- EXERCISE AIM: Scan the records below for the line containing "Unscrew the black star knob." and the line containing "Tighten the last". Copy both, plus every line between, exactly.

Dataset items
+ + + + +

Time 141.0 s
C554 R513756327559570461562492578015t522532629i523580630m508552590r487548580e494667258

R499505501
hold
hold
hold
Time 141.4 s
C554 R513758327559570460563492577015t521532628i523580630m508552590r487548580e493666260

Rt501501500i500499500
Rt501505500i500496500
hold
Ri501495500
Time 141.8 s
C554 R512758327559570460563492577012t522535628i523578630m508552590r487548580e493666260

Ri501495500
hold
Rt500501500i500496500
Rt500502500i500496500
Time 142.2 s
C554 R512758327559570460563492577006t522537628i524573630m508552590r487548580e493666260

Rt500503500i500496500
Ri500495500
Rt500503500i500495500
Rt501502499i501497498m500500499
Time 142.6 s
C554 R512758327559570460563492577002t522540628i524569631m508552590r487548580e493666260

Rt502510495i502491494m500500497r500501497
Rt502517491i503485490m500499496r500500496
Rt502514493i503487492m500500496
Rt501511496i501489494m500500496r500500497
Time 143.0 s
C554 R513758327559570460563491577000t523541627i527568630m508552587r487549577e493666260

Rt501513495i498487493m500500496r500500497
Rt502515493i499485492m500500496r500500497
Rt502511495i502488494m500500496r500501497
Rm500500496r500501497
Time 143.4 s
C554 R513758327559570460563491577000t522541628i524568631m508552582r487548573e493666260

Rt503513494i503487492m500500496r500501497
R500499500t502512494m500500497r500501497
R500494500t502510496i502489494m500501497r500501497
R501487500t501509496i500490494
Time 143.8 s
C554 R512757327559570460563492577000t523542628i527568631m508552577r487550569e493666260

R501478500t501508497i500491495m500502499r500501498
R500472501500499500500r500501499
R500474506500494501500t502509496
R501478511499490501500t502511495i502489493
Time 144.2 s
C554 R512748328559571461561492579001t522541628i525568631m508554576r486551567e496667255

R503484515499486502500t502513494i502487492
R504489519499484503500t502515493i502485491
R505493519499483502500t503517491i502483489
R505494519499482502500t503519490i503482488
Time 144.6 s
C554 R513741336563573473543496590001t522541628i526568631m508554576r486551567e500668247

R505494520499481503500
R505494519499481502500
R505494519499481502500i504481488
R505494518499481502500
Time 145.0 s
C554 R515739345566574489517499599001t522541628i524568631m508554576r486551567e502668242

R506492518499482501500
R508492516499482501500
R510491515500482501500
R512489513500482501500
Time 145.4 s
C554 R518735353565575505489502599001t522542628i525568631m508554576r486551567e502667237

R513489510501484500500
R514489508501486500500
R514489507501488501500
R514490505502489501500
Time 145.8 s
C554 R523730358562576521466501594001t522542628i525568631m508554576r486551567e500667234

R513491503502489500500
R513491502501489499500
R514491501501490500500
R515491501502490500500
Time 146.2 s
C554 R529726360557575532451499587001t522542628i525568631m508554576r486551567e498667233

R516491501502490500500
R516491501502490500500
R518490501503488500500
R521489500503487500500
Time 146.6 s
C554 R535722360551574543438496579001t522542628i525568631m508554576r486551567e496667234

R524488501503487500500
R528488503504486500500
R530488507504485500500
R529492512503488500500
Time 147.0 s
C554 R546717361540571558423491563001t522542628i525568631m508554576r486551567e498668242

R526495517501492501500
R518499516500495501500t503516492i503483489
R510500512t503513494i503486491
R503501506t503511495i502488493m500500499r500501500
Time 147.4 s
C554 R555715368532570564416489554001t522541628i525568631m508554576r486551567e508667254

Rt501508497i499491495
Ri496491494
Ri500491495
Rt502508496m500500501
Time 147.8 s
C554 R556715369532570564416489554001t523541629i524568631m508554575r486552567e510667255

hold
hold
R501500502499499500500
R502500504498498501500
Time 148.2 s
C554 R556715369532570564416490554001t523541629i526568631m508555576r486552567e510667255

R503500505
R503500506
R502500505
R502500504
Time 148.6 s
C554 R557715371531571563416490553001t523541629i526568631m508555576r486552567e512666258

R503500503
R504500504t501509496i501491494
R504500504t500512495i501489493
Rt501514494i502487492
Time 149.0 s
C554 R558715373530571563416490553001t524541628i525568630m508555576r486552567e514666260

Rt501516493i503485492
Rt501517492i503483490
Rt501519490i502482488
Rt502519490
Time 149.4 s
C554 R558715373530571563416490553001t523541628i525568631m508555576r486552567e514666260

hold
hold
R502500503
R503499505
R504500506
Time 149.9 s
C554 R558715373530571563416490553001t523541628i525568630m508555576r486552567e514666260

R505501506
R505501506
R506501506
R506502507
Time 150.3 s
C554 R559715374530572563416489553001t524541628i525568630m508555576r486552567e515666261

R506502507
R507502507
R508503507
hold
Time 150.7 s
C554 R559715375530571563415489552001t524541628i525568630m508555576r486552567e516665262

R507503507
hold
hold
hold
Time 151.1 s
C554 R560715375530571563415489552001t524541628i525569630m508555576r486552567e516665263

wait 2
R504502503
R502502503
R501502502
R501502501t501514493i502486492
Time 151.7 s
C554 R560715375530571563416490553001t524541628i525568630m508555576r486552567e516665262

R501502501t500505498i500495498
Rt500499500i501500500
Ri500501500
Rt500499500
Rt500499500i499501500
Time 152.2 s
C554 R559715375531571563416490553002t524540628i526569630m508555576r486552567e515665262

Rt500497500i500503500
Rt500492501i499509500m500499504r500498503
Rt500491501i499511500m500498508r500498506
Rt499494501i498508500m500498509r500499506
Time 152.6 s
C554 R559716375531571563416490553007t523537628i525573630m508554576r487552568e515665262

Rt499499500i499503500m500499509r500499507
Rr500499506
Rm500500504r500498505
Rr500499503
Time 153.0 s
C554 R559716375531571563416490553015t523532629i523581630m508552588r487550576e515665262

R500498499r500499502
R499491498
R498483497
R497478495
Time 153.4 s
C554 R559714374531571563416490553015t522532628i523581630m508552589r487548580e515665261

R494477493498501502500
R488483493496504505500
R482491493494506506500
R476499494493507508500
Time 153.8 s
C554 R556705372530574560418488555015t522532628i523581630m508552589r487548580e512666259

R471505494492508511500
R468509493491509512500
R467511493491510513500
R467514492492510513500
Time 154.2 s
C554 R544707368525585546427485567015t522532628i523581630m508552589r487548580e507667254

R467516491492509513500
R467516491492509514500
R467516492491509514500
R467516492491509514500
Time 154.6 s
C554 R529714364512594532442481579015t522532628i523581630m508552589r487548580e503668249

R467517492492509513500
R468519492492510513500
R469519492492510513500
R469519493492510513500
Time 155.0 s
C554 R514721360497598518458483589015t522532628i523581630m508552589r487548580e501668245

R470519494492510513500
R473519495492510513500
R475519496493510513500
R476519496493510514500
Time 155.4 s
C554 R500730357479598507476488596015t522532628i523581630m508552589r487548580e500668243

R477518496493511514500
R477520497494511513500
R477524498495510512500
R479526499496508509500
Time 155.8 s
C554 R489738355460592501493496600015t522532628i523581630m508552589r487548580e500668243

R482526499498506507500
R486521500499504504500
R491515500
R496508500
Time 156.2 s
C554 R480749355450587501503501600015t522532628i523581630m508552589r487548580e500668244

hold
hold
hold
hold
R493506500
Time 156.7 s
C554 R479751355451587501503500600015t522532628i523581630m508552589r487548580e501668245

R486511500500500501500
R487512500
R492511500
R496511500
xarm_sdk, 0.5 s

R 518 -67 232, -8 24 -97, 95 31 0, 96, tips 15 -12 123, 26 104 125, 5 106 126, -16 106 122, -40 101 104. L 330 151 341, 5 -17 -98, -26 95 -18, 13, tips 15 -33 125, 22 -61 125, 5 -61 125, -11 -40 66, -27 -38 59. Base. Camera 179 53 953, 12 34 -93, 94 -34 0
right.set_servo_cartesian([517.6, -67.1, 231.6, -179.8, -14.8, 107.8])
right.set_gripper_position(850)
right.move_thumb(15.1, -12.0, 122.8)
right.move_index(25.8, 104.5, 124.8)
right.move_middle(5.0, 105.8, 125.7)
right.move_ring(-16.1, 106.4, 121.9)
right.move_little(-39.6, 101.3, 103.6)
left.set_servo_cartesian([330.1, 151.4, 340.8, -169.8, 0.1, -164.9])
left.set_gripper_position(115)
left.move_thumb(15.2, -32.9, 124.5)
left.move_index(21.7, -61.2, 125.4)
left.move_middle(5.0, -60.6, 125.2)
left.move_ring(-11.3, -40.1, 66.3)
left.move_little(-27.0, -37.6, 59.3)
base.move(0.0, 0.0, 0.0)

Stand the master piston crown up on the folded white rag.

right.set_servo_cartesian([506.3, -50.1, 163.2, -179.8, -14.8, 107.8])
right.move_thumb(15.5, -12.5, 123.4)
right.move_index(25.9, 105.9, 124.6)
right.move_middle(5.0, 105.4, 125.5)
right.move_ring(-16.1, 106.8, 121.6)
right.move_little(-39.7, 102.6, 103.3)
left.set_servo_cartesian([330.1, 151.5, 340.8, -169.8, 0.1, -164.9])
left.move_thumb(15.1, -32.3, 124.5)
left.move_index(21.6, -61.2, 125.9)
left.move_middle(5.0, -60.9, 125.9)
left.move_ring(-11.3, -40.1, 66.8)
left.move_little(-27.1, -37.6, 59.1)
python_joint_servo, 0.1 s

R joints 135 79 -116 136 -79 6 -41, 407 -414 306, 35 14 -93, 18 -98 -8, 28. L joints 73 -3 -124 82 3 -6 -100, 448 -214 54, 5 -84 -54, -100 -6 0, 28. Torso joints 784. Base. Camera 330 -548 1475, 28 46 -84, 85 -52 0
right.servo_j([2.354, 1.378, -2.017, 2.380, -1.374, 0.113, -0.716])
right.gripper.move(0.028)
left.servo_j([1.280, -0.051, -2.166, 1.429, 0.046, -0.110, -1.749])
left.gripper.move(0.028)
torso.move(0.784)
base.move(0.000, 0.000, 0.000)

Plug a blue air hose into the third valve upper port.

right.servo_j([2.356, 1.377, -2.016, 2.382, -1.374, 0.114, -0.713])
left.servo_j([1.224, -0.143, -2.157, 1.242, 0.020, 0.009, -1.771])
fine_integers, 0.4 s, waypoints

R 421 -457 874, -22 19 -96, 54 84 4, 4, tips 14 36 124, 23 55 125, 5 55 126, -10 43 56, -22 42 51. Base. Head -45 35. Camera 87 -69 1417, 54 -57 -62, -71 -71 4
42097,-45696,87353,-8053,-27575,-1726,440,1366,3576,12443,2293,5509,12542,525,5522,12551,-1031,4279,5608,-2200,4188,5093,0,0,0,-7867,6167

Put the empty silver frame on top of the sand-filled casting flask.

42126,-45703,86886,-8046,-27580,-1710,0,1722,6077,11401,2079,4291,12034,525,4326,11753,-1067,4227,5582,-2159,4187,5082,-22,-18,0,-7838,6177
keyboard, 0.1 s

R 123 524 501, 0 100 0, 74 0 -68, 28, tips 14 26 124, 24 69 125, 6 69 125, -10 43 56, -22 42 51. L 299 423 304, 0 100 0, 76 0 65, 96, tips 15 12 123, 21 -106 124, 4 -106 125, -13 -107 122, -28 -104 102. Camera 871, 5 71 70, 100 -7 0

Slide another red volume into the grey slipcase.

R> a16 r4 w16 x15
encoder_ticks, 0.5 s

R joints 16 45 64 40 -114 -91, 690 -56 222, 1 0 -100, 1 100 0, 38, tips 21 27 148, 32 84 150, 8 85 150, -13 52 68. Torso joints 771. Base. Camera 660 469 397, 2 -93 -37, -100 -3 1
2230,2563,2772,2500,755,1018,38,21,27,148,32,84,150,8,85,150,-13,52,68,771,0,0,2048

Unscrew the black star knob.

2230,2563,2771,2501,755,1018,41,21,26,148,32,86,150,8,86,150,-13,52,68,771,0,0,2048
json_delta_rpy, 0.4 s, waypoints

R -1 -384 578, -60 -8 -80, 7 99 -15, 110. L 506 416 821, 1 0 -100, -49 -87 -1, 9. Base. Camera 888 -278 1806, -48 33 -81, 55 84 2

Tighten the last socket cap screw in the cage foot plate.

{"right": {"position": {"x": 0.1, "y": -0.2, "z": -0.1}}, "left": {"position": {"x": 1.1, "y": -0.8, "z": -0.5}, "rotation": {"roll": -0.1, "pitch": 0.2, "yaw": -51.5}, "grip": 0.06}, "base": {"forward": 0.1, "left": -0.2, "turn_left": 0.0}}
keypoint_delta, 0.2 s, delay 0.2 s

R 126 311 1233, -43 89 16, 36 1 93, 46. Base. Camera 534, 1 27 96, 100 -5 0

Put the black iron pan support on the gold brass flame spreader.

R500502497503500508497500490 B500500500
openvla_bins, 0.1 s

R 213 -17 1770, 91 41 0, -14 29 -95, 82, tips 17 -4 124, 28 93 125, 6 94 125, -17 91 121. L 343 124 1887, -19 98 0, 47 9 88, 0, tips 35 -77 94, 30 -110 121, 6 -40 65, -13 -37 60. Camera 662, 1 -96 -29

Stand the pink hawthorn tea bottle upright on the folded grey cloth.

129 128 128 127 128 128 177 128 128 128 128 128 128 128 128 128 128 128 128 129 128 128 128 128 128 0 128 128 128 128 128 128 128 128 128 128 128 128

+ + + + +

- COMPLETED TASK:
Unscrew the black star knob.

2230,2563,2771,2501,755,1018,41,21,26,148,32,86,150,8,86,150,-13,52,68,771,0,0,2048
json_delta_rpy, 0.4 s, waypoints

R -1 -384 578, -60 -8 -80, 7 99 -15, 110. L 506 416 821, 1 0 -100, -49 -87 -1, 9. Base. Camera 888 -278 1806, -48 33 -81, 55 84 2

Tighten the last socket cap screw in the cage foot plate.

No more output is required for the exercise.